Давайте поместим эксперимент с Джошуа Беллом в контекст изобразительного искусства. Пока шла работа над этой книгой, в МоМА выставили три работы немецко-американского абстрактного экспрессиониста Ганса Гофмана. Допустим, одна из них стоит 2,5 миллиона долларов, если продать ее на торгах с провенансом «из собрания MoMA». А теперь допустим, что картину Хофмана снимут, вставят в простую раму, отвезут в «Альто» — симпатичный ресторанчик неподалеку (между Пятой и Мэдисон-авеню) — и повесят на стену с ценником «2 тысячи долларов, торг уместен». Сколько внимания привлечет картина без бренда Гофмана и истории экспозиции в MoMA? Сколько за нее предложат?

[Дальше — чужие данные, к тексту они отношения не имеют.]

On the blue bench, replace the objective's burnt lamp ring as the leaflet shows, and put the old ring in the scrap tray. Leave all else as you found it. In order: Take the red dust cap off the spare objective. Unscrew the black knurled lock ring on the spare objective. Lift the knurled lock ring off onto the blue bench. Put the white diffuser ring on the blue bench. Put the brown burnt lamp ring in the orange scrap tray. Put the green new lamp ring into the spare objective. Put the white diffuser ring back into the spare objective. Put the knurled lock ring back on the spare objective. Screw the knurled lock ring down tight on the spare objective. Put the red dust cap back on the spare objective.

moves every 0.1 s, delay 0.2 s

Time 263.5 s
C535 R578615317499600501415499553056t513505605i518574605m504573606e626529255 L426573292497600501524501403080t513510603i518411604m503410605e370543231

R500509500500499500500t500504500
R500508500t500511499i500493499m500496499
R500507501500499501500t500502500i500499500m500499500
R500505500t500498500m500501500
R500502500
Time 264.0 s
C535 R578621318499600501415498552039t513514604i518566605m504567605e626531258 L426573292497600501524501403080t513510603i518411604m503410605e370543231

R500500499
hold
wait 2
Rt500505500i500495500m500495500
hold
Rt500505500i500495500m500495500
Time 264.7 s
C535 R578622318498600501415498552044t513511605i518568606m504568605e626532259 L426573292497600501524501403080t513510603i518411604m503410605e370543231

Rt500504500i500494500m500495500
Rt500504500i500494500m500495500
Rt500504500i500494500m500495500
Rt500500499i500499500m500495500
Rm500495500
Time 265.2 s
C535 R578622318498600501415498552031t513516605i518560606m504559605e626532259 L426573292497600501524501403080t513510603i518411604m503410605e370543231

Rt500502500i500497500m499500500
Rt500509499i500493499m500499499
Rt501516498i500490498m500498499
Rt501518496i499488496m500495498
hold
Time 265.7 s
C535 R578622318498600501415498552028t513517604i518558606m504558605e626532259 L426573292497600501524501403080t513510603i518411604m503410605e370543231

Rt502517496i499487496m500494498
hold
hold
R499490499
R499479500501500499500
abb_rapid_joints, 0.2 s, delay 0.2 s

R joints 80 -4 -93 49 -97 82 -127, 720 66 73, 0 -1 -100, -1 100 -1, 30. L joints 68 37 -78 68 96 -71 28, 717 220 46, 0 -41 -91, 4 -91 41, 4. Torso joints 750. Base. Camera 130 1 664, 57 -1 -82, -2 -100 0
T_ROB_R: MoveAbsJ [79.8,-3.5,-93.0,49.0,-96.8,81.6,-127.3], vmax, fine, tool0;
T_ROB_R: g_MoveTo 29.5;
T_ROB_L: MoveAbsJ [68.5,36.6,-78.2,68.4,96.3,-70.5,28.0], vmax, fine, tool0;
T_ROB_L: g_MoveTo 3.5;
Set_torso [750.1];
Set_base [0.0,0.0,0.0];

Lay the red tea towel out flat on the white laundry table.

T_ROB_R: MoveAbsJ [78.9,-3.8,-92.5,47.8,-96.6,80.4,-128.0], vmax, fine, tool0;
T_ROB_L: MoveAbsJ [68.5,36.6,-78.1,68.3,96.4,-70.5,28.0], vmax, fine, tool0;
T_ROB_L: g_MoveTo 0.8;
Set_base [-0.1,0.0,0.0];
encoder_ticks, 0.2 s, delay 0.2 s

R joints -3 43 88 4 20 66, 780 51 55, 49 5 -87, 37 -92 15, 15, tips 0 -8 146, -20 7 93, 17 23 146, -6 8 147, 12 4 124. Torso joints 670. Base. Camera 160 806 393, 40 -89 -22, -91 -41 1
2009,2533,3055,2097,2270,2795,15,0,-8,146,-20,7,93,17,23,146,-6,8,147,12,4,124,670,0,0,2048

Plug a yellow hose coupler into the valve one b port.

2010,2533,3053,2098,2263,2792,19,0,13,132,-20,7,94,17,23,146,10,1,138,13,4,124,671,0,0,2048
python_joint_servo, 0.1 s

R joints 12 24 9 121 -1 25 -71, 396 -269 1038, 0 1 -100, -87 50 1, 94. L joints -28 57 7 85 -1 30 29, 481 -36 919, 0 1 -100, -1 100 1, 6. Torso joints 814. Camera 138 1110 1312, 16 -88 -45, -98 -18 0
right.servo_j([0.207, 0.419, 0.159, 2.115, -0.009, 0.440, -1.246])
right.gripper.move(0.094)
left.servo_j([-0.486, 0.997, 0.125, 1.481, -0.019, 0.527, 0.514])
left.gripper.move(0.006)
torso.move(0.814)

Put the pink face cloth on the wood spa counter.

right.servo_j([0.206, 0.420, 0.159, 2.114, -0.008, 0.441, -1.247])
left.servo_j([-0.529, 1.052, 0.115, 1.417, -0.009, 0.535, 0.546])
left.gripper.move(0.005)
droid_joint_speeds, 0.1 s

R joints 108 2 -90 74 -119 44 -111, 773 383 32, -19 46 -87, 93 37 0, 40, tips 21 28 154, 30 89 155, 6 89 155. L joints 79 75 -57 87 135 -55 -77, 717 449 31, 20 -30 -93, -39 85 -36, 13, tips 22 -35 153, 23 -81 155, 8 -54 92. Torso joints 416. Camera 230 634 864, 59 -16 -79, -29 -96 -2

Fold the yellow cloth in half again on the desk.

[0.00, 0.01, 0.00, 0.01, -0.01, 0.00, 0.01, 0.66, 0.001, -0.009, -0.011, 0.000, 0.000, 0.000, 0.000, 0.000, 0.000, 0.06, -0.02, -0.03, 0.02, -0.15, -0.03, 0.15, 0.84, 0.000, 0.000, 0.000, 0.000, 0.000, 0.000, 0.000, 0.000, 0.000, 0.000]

А что с искусством очень крупного масштаба? В октябре 2010 года в Турбинном зале лондонской галереи Тейт Модерн открылась гигантская инсталляция современного художника. Она представляла собой ковер из 100 миллионов крошечных фарфоровых семян подсолнуха, каждое было вручную обожжено и раскрашено тысячей шестьюстами работниками (в основном женщин) из Цзиндэчжэня — «фарфоровой столицы» Китая. По заявлениям галереи, на изготовление семечек ушло два с половиной года.
Это была инсталляция Ая Вэйвэя — китайского художника, а также известного политического активиста (история Ая рассказывается ниже). Сначала семечки были доступны для тактильных ощущений: посетители могли ходить по ним и трогать их. Через день или пару дней кто-то сказал, что фарфоровая пыль может быть канцерогенной; тогда экспонат отгородили шнуром.
У каждой работы Ая есть история, которая связана с общественной ситуацией или протестом. История инсталляции в Тейт Модерн заключалась в том, что идея с семенами подсолнуха появилась во время культурной революции, когда Мао представлялся солнцем, а его приверженцы — подсолнухами, которые поворачиваются за вождем, куда бы он ни шел, купаясь в лучах его славы.
После выставки в Тейт Модерн Ай добавил новые значения. Во-первых, в его детские годы во время культурной революции считалось, что если у человека было много семечек, значит он — шишка в коммунистической партии. Во-вторых, семечки являются политическим заявлением об отношении правителей и управляемым народом в Китае. В третьих, в голодные годы при Мао семечки подсолнуха были одним из немногих источников пропитания.
В ноябре 2010 года Датская галерея Faurschou выставила на продажу 80-килограммовый мешок семечек за 300 тысяч евро (360 тысяч долларов). На ярмарке «Арт-Базель Майами» в ноябре 2010 года швейцарский дилер Урс Майле предложил две тонны семечек по цене 670 тысяч долларов за тонну. В феврале 2011 года первым лотом на аукционе современного искусства в лондонском отделении «Сотби» стала 100-килограммовая упаковка семян Ая с эстимейтом от 80 до 120 тысяч фунтов (120–180 тысяч долларов). После оживленной борьбы ставок семечки ушли с молотка за 349 тысяч фунтов (559 тысяч долларов), втрое больше эстимейта. Если посчитать по весу, то с этой ценой инсталляция Ая в Турбинном зале стоила бы около 150 миллионов фунтов (240 миллионов долларов). Если считать по цене 80-килограммового мешка из Faurschou, то семечки из Турбинного зала стоят гораздо дороже. После выставки галерея Тейт приобрела 8 миллионов из 100 миллионов семечек с инсталляции прямо у художника, сумма покупки не сообщается.